Cristo, la piedra angular
Debemos amar al prójimo para erradicar el pecado del racismo
El próximo lunes 21 de enero nuestro país conmemora el Día del Dr. Martin Luther King Jr., en el cual recordamos a un hombre que entregó su vida por la causa de la libertad, la igualdad y la justicia para todos. Lo honramos porque su visión y su valor inspiraron a millones a elegir el amor por encima del odio, la libertad sobre la opresión y la no violencia sobre la venganza.
No hemos superado definitivamente el racismo; es algo contra lo que debemos luchar, algo que cada persona, familia y país que reconozca la unidad y la igualdad de todas las personas humanas, sin distinción de raza, origen étnico, estatus social o económico, debe rechazar categóricamente.
Los obispos católicos de los Estados Unidos reafirmamos la dignidad y la igualdad de todos los integrantes de la familia humana en una carta pastoral contra el racismo que fue aprobada en noviembre pasado. “Abramos nuestros corazones: el incesante llamado al amor” es, primero que nada, una reiteración positiva de nuestra creencia fundamental de que cada ser humano está hecho a imagen y semejanza de Dios y que, por lo tanto, merece todos los derechos y el respeto que se les deben a los hijos de Dios. Pero nuestra declaración también es un rechazo vehemente contra todas las actitudes racistas que demuestran las personas y que se encuentran incrustadas en nuestras estructuras sociales.
En la carta pastoral planteamos la pregunta “¿Qué es el racismo?” “El racismo surge cuando—ya sea consciente o inconscientemente—una persona sostiene que su propia raza o etnia es superior y, por lo tanto, juzga a las personas de otras razas u orígenes étnicos como inferiores e indignas de igual consideración. Esta convicción o actitud es pecaminosa cuando lleva a individuos o grupos a excluir, ridiculizar, maltratar o discriminar injustamente a las personas por su raza u origen étnico” (“Abramos nuestros corazones: el incesante llamado al amor, p. 3).

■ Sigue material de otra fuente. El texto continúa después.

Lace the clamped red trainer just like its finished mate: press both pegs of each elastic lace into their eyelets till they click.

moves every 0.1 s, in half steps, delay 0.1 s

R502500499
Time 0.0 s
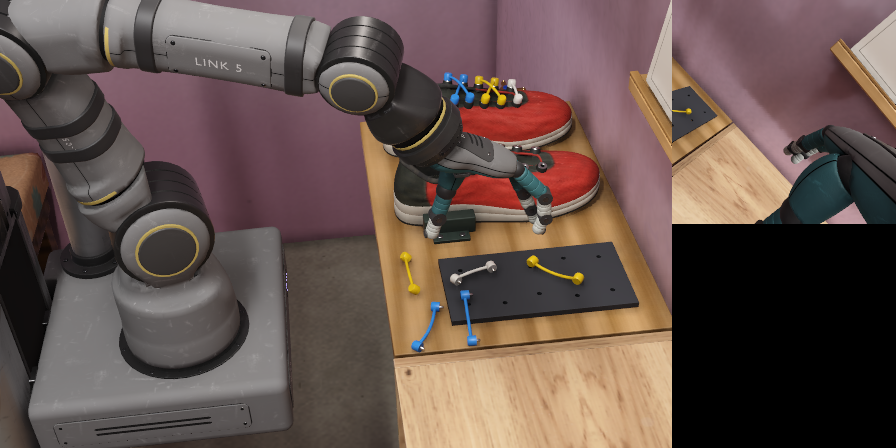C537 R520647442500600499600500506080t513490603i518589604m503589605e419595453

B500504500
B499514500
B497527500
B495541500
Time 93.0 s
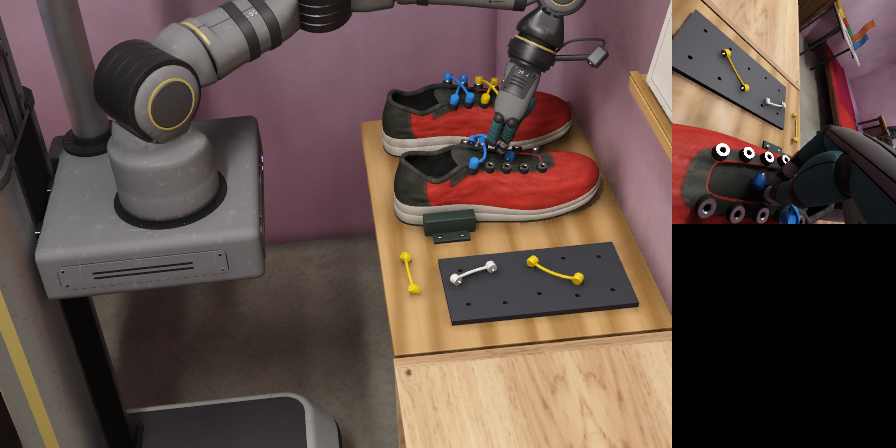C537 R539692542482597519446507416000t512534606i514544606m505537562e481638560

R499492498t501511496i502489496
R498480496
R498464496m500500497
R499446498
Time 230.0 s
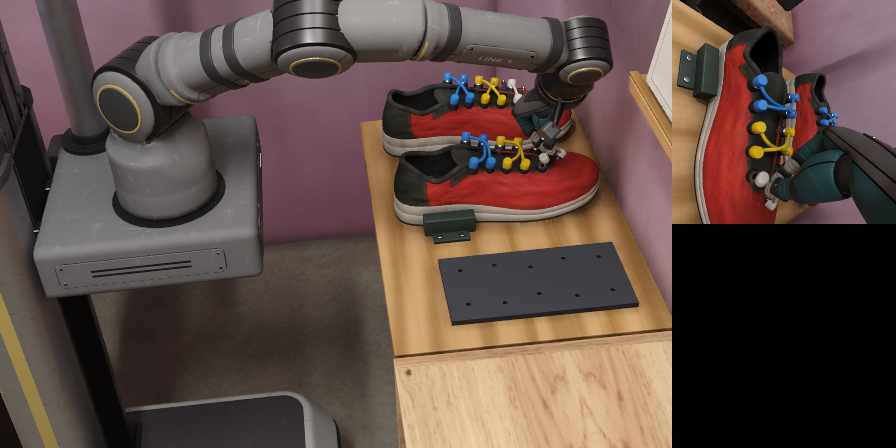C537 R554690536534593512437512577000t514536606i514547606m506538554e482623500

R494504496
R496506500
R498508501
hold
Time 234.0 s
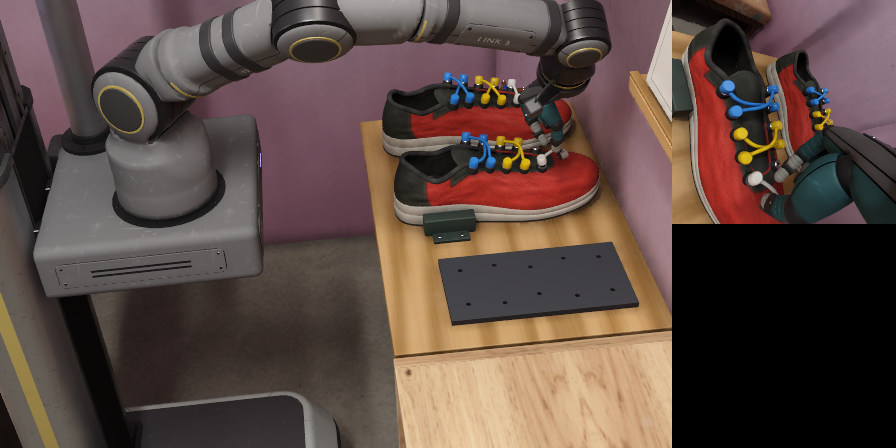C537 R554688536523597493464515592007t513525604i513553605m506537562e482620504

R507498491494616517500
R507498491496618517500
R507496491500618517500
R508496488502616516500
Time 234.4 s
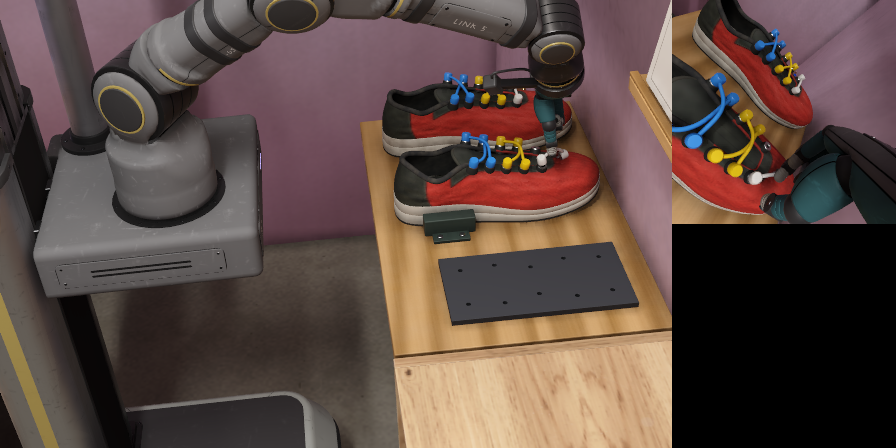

De hecho, el racismo puede llegar a convertirse en un pecado grave cuando las actitudes o los juicios retorcidos conducen a acciones perjudiciales o violentas contra víctimas inocentes.

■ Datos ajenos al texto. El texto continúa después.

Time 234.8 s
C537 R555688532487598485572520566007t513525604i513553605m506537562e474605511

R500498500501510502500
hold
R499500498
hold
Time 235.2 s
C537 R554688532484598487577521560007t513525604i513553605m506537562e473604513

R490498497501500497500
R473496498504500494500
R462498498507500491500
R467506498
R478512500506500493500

Hemos avanzado bastante desde que el Dr. King y muchos otros desafiaron a nuestro país a modificar las leyes y las actitudes para asegurar la libertad y la justicia para todos. Pero todavía queda mucho por hacer, especialmente a la luz del aumento de la violencia y las injusticias en contra de los afroamericanos, los hispanos, los musulmanes y otros grupos minoritarios.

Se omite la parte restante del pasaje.